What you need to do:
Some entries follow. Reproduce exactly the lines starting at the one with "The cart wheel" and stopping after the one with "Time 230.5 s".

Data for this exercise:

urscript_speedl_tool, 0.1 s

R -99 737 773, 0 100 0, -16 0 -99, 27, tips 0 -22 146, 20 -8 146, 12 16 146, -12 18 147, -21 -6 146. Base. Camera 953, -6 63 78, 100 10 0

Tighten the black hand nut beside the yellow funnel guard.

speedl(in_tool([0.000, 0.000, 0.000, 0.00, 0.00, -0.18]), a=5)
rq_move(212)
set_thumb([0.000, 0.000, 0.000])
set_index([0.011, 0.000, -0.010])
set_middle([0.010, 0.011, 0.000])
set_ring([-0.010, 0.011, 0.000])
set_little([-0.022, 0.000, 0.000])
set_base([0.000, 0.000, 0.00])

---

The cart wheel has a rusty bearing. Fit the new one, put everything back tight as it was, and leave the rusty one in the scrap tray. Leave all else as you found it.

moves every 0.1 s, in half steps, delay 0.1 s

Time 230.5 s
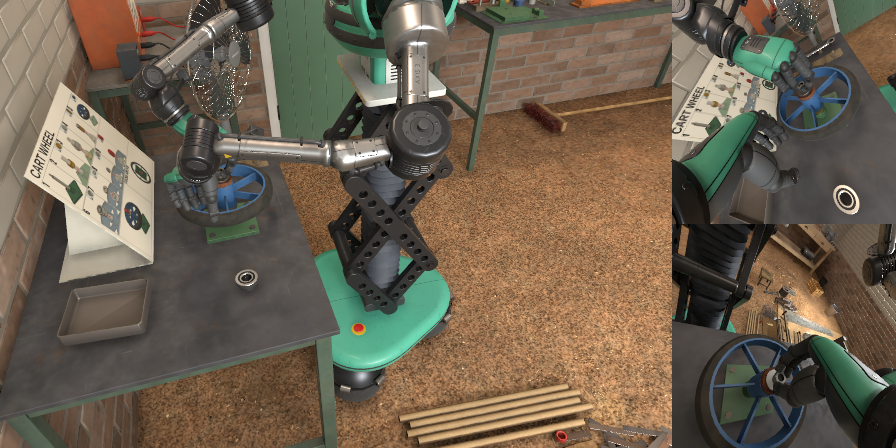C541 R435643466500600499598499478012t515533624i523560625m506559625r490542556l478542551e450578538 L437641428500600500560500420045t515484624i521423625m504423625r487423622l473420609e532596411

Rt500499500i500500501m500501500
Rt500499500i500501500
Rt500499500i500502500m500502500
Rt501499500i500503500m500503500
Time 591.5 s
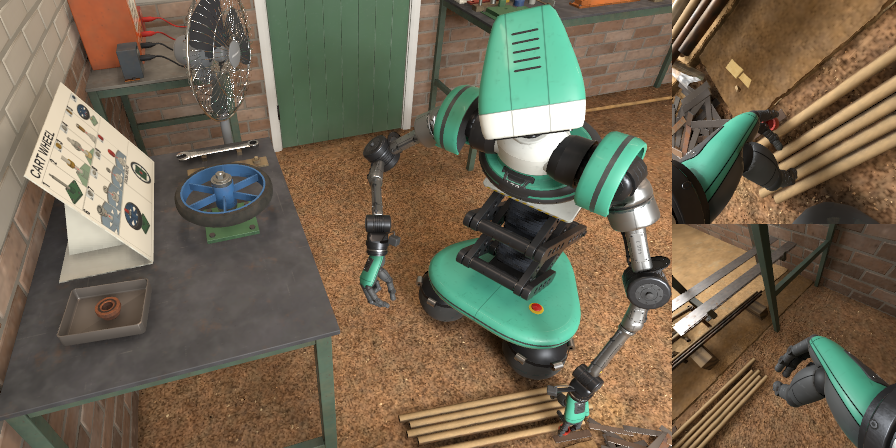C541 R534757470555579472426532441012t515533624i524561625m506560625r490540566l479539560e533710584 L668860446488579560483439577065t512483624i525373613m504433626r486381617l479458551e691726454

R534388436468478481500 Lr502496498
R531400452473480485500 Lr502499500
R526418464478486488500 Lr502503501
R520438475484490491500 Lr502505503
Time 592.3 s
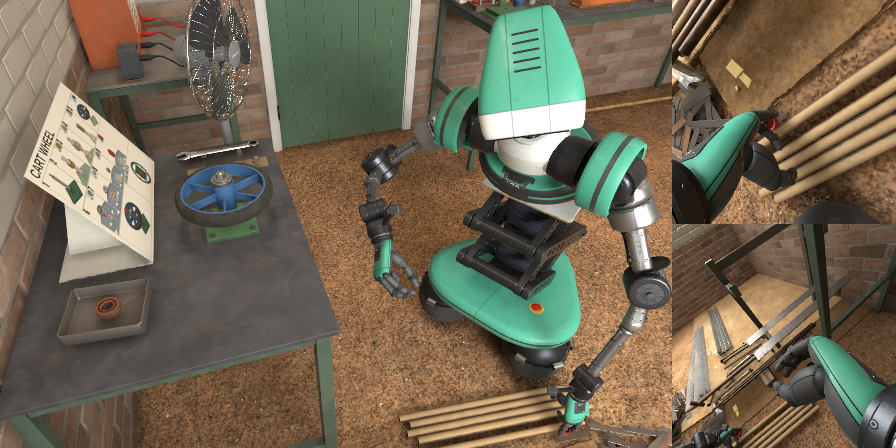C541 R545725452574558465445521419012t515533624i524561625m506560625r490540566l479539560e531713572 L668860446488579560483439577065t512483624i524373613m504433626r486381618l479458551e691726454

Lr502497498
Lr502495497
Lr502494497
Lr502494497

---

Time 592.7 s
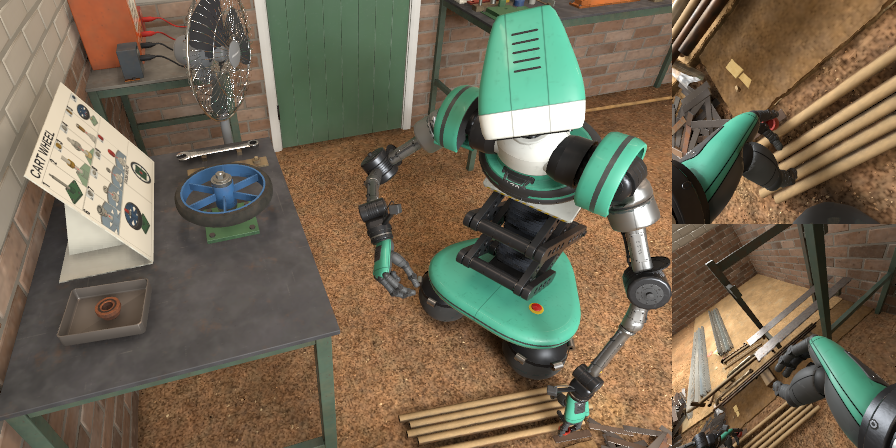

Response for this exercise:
The cart wheel has a rusty bearing. Fit the new one, put everything back tight as it was, and leave the rusty one in the scrap tray. Leave all else as you found it.

moves every 0.1 s, in half steps, delay 0.1 s

Time 230.5 s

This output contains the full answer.